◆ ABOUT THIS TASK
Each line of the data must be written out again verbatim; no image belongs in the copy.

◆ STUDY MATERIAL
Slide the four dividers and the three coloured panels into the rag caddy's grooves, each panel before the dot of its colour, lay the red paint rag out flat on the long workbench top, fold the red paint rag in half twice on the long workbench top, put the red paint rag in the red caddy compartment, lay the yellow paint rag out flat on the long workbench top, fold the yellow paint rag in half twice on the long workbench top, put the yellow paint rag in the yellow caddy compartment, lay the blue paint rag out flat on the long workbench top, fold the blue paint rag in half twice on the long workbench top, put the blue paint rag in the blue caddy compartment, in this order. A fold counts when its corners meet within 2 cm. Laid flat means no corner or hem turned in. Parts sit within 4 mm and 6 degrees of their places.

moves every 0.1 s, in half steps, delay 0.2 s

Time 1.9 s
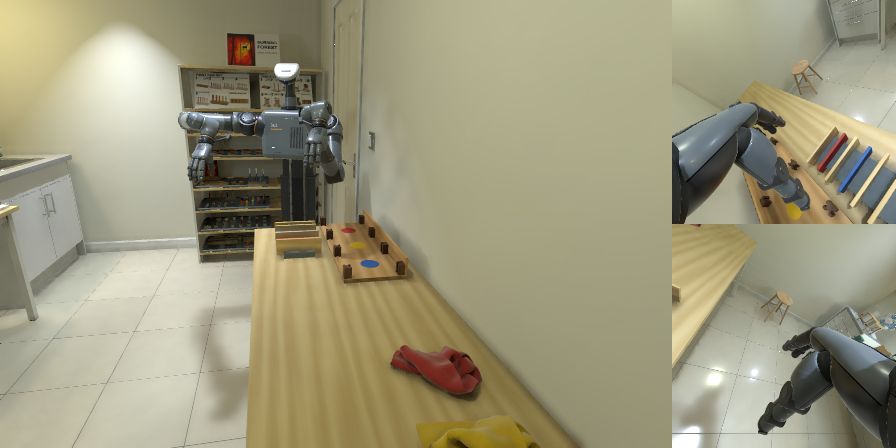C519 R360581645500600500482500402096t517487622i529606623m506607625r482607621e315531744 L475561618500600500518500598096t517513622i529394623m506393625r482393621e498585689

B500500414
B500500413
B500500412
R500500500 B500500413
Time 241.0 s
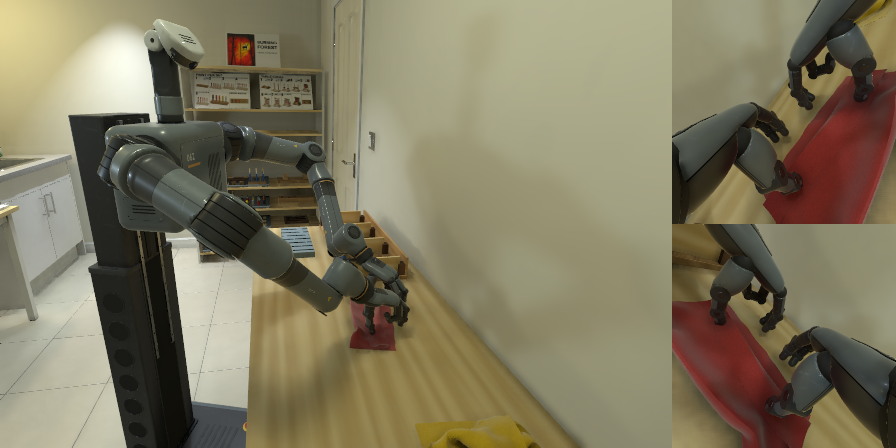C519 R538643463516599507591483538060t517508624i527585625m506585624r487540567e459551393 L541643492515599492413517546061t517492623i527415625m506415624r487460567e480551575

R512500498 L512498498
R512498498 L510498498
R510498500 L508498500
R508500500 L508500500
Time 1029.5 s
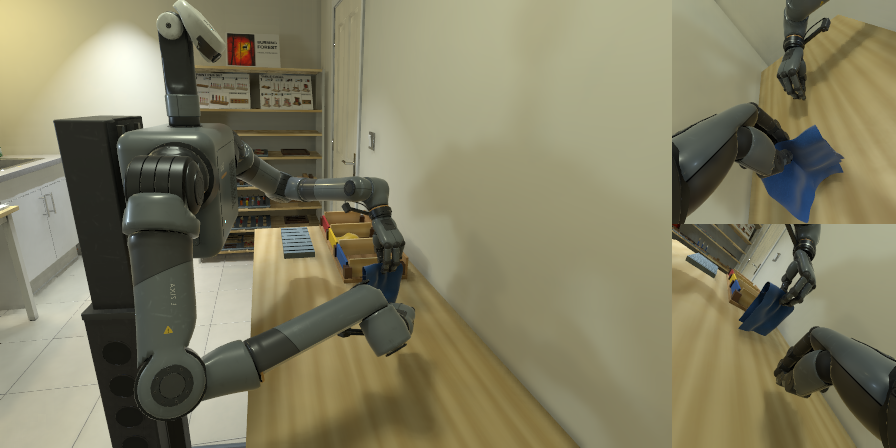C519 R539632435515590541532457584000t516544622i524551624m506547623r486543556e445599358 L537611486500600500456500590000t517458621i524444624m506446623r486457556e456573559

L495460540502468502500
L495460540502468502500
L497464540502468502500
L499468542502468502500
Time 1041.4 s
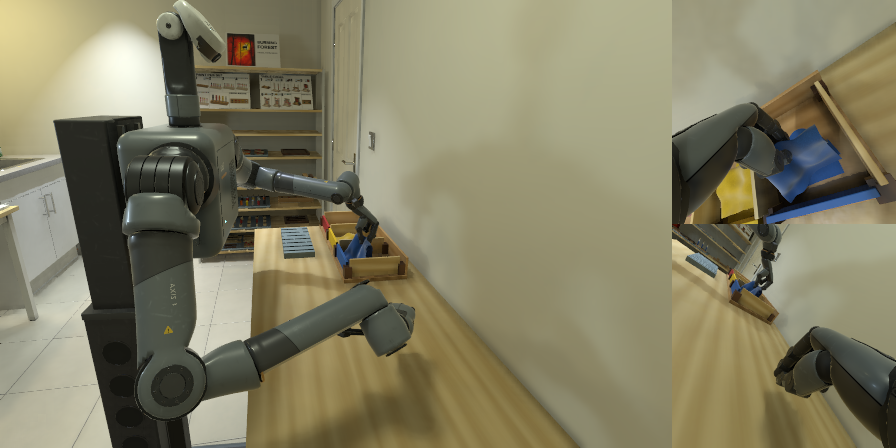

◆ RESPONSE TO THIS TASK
Slide the four dividers and the three coloured panels into the rag caddy's grooves, each panel before the dot of its colour, lay the red paint rag out flat on the long workbench top, fold the red paint rag in half twice on the long workbench top, put the red paint rag in the red caddy compartment, lay the yellow paint rag out flat on the long workbench top, fold the yellow paint rag in half twice on the long workbench top, put the yellow paint rag in the yellow caddy compartment, lay the blue paint rag out flat on the long workbench top, fold the blue paint rag in half twice on the long workbench top, put the blue paint rag in the blue caddy compartment, in this order. A fold counts when its corners meet within 2 cm. Laid flat means no corner or hem turned in. Parts sit within 4 mm and 6 degrees of their places.

moves every 0.1 s, in half steps, delay 0.2 s

Time 1.9 s
C519 R360581645500600500482500402096t517487622i529606623m506607625r482607621e315531744 L475561618500600500518500598096t517513622i529394623m506393625r482393621e498585689

B500500414
B500500413
B500500412
R500500500 B500500413
Time 241.0 s
C519 R538643463516599507591483538060t517508624i527585625m506585624r487540567e459551393 L541643492515599492413517546061t517492623i527415625m506415624r487460567e480551575

R512500498 L512498498
R512498498 L510498498
R510498500 L508498500
R508500500 L508500500
Time 1029.5 s
C519 R539632435515590541532457584000t516544622i524551624m506547623r486543556e445599358 L537611486500600500456500590000t517458621i524444624m506446623r486457556e456573559

L495460540502468502500
L495460540502468502500
L497464540502468502500
L499468542502468502500
Time 1041.4 s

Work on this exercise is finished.